British Thoroughbred racehorse

Mister Baileys (1991–2009) was a British Thoroughbred racehorse and sire. In a career that lasted from June 1993 to July 1994 he ran nine times and won four races. After winning the Vintage Stakes and the Royal Lodge Stakes as a two-year-old, he became the first Northern-trained Classic winner for seventeen years when he won the 2000 Guineas in record time on his three-year-old debut. After three further races he was retired to stud, but failed to make an impression as a sire of winners after his health was badly affected by an attack of grass sickness. He was eventually gelded in 2003 and died in 2009.

==Background==
Mister Baileys was a bay horse with a prominent white blaze and three white feet, bred by Ranston Ltd. He was sired by Robellino, a son of Roberto who won the Royal Lodge Stakes and sired several good winners including Royal Rebel (Ascot Gold Cup) and Rebelline (Tattersalls Gold Cup). Mister Baileys was sent from Paradise Farm Stud in Dorset to the Tattersalls sales as a weanling in November 1992, where he was bought for 10,000 guineas by Paul Venner of G. R. Bailey Ltd, a company better known as "Baileys Horse Feeds". The horse was named to promote his owners' products. A year later Mister Baileys was sent to the sales again and bought for 10,500 guineas by the trainer Mark Johnston. It would appear that Johnston was paying for a share in the colt as he raced in the name of G. R. Bailey Ltd, while being trained by Johnston at Middleham, Yorkshire.

==Racing career==

===1993: two-year-old season===
Mister Baileys made his first racecourse appearance in a maiden race at Newcastle in June. Ridden by Dean McKeown, Mister Baileys started slowly but moved into the lead a furlong from the finish and pulled away from his twelve opponents to record an impressive seven-length win. In July, he started 11/10 favourite for a minor stakes race at Newbury. McKeown was unable to find a clear run at a crucial stage and although Mister Baileys finished strongly after being switched to the outside, he finished third to Classic Sky, beaten half a length and a short head. Twelve days after his defeat at Newbury, Mister Baileys was moved up in class for the Group Three Vintage Stakes at Goodwood Racecourse.
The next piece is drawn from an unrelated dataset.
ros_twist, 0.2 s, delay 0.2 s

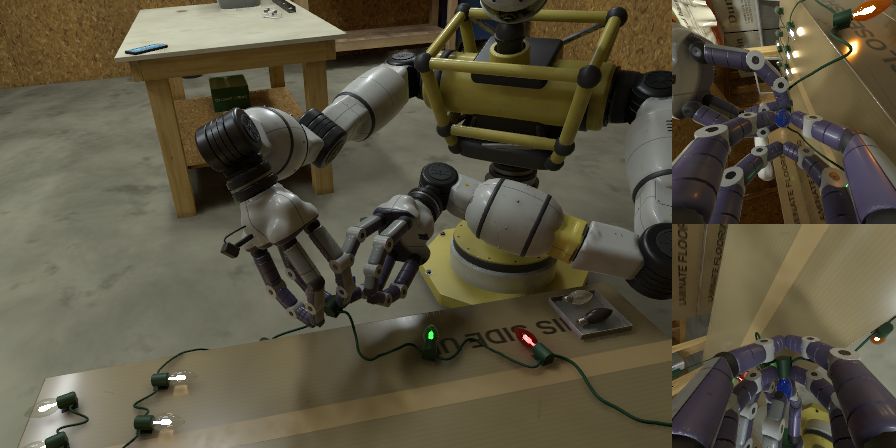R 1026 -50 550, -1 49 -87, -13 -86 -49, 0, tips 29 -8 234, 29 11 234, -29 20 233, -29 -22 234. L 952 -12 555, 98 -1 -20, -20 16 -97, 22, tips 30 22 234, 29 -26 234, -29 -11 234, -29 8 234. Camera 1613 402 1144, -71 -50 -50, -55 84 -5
He was able to reverse the Newbury form, taking the lead two furlongs out and winning by two and half lengths from Prince Babar, with Classic Sky fourth. In August, Mister Baileys was a disappointing favourite when finishing sixth behind Turtle Island in the Gimcrack Stakes. McKeown dropped his whip in the closing stages, but Mister Baileys appeared to be well beaten at the time. On his final start of the season, Mister Baileys was ridden by Frankie Dettori in the Group Two Royal Lodge Stakes at Ascot Racecourse. He turned into the straight in fifth place before moving forward to take the lead a furlong out and being driven out by Dettori to win by half a length from Concordial.

===1994: three-year-old season===
Mister Baileys began his three-year-old season by becoming Johnston's first Classic runner when he ran in the 2000 Guineas at Newmarket on 30 April. He was ridden by Jason Weaver, who was also participating in his first Classic, and started at odds of 16/1 in a field of twenty-three runners. On the wide Rowley Mile course, the large field split into two groups, with Mister Baileys among the leaders of the group furthest away from the stands. Three furlongs from the finish he moved into the overall lead and held of the persistent challenge of Frankie Dettori on Grand Lodge to win in a photo-finish by a short-head. He was the first Classic winner trained in the North of England since 1977 and the winning time of 1:35.08 was a record for the race. Two weeks after his Classic victory, Mister Baileys was moved up in distance for the Dante Stakes over 10 1/2 furlongs at York. Starting the 7/4 favourite he appeared to have every chance in the straight but finished third, beaten 4 1/2 lengths by Erhaab.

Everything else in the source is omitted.